Chippingham tenía la ventaja de sentirse a gusto con todo el mundo y el don de conseguir que los demás se sintieran igual. Se decía de él que era capaz de despedirte haciendo que te pareciera bien.
– A ver… ¿Qué cambios? -preguntó a Sloane.
– No puedo seguir trabajando con Chuck Insen. Tiene que marcharse. Y cuando se elija al nuevo productor ejecutivo, quiero un voto de calidad.
– Bueno, bueno. Tienes razón en cuanto a que hay un problema -Chippingham eligió cuidadosamente las palabras-, aunque tal vez sea un problema distinto al que tú crees, Crawf.

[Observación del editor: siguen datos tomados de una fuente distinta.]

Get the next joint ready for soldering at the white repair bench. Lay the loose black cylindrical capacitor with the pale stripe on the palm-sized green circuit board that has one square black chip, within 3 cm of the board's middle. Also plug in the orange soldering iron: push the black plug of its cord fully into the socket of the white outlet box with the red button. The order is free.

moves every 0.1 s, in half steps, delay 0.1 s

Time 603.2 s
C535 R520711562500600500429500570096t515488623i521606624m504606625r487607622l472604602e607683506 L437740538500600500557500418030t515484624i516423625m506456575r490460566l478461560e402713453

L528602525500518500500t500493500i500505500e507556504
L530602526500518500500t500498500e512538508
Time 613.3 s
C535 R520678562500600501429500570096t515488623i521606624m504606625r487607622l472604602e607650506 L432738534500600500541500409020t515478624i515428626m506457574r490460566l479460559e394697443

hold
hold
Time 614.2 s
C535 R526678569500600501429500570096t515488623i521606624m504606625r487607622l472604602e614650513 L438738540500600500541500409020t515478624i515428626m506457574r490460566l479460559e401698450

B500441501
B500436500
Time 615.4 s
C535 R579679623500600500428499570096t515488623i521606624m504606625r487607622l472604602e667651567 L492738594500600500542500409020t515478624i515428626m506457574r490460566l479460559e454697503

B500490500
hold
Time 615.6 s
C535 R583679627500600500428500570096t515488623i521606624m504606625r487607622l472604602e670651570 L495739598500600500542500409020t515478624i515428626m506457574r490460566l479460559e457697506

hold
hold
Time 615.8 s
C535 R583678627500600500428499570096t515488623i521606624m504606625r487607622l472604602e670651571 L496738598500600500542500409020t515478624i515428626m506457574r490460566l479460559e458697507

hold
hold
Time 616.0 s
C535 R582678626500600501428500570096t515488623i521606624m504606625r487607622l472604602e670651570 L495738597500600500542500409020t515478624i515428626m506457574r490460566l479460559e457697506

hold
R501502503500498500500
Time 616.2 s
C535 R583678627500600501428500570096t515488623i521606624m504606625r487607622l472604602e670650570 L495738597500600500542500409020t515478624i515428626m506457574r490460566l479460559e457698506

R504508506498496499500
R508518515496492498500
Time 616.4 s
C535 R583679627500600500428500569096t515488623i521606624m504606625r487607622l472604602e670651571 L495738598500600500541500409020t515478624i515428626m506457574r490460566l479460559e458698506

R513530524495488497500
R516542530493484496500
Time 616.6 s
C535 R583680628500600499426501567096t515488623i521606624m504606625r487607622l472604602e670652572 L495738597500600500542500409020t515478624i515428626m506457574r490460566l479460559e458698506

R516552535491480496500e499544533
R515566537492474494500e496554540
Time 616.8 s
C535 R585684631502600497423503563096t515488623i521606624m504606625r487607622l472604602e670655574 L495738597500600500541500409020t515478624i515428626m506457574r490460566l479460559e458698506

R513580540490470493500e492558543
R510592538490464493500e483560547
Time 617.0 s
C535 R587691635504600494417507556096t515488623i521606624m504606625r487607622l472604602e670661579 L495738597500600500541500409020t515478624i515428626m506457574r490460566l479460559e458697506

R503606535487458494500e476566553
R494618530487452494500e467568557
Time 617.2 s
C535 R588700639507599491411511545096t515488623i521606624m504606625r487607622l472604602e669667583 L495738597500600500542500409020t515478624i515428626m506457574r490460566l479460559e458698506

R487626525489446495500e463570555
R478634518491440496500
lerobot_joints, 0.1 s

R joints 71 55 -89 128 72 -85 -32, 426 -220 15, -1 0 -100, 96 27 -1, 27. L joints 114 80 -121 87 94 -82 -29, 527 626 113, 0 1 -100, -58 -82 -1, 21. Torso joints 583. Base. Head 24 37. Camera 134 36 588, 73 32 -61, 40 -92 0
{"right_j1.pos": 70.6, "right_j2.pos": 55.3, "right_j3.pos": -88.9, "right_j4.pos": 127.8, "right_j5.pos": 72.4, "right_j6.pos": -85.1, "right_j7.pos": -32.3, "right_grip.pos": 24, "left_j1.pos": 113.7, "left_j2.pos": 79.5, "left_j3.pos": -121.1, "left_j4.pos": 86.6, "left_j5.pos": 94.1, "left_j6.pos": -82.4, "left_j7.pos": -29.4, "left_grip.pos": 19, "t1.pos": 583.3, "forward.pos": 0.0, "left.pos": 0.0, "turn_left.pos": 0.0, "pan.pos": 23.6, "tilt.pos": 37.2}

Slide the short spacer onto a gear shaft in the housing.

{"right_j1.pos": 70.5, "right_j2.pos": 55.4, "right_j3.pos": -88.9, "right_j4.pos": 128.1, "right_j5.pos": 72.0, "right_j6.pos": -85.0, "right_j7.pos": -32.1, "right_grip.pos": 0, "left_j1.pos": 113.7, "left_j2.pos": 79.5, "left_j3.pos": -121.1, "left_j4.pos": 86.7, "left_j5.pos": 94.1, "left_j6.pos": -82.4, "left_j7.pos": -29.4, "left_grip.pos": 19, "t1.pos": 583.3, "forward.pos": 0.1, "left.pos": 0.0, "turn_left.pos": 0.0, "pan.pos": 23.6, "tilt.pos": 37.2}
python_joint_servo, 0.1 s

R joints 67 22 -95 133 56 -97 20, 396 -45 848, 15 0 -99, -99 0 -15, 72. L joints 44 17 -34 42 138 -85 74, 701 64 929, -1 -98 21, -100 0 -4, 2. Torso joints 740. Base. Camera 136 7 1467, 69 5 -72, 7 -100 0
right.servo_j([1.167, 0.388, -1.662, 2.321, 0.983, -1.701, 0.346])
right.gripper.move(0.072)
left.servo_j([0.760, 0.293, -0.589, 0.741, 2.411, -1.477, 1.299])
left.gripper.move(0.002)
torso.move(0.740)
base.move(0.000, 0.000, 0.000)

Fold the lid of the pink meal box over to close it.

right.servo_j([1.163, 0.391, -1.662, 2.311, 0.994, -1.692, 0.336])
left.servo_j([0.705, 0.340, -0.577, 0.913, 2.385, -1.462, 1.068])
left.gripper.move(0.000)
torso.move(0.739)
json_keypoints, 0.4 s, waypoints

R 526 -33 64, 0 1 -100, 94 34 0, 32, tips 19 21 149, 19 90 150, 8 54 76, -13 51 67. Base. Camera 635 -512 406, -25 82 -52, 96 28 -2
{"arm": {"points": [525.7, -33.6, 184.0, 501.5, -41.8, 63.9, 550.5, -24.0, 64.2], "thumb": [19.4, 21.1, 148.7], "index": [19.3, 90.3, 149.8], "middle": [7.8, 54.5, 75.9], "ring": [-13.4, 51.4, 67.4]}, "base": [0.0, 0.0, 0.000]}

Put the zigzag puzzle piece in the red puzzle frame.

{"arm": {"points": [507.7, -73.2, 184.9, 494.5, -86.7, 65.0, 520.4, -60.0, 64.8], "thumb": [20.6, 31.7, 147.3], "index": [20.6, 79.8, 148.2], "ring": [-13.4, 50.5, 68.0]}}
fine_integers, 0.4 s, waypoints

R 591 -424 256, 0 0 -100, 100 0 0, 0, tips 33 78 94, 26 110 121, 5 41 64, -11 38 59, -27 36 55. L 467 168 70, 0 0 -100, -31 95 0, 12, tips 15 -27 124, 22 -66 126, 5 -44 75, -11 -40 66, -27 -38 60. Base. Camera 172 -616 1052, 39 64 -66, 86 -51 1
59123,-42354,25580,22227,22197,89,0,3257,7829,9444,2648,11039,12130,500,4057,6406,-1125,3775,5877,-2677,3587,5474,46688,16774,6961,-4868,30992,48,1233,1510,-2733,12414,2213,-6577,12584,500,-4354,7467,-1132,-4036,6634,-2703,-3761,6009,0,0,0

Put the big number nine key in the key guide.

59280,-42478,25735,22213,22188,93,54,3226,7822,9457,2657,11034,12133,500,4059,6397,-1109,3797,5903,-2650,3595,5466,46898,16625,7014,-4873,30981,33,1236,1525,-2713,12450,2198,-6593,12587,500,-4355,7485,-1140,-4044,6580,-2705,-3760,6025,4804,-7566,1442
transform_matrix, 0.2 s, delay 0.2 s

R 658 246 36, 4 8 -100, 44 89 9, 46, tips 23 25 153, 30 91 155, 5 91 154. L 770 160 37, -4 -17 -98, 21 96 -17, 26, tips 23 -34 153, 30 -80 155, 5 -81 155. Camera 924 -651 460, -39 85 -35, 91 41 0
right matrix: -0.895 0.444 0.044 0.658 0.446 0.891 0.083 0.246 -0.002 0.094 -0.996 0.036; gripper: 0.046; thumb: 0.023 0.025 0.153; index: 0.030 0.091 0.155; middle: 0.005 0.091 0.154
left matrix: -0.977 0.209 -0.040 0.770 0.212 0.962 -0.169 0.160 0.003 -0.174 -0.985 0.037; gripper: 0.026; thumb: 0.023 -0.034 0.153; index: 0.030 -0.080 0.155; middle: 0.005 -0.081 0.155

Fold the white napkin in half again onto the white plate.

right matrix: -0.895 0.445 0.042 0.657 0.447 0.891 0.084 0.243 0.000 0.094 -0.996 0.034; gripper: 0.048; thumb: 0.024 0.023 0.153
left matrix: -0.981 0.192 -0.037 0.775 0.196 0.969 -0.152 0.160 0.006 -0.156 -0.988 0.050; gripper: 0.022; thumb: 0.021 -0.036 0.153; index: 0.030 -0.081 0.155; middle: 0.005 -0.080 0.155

Crawford Sloane miró a su jefe. Tenía una figura imponente, incluso sentado: Chippingham medía dos metros de estatura y pesaba unos cien kilos, bien proporcionados. Tenía una cara de rasgos irregulares, los ojos azules y su pelo era una maraña de rizos apretados, la mayoría grises. A lo largo de los años, una sucesión de mujeres habían tenido el particular placer de pasar los dedos entre los rizos de Chippingham, placer invariablemente seguido por otros. De hecho, las mujeres habían sido la debilidad de Les Chippingham durante toda su vida, y su conquista una afición irresistible. En ese momento, su vicio le tenía metido en un conflicto conyugal y económico, situación que Sloane desconocía, aunque sí sabía, como todo el mundo, que Chippingham era un mujeriego.
Sin embargo, Chippingham sabía que debía olvidar sus propias preocupaciones para lidiar con Crawford Sloane. Sería como caminar por la cuerda floja, como lo era siempre cualquier conversación con un presentador.
– Bueno, dejemos de irnos por las ramas -dijo Sloane- y vayamos al grano.
– A eso iba -asintió Chippingham-. Ambos sabemos que están cambiando muchas cosas en los departamentos de informativos de televisión.
– ¡Oh, Les, por el amor de Dios! ¡Pues claro! -le interrumpió Sloane, impaciente-. Por esto tengo problemas con Insen. Hemos de modificar el modelo de nuestro noticiario… disminuir el número de titulares breves y desarrollar con mayor detenimiento las noticias realmente importantes.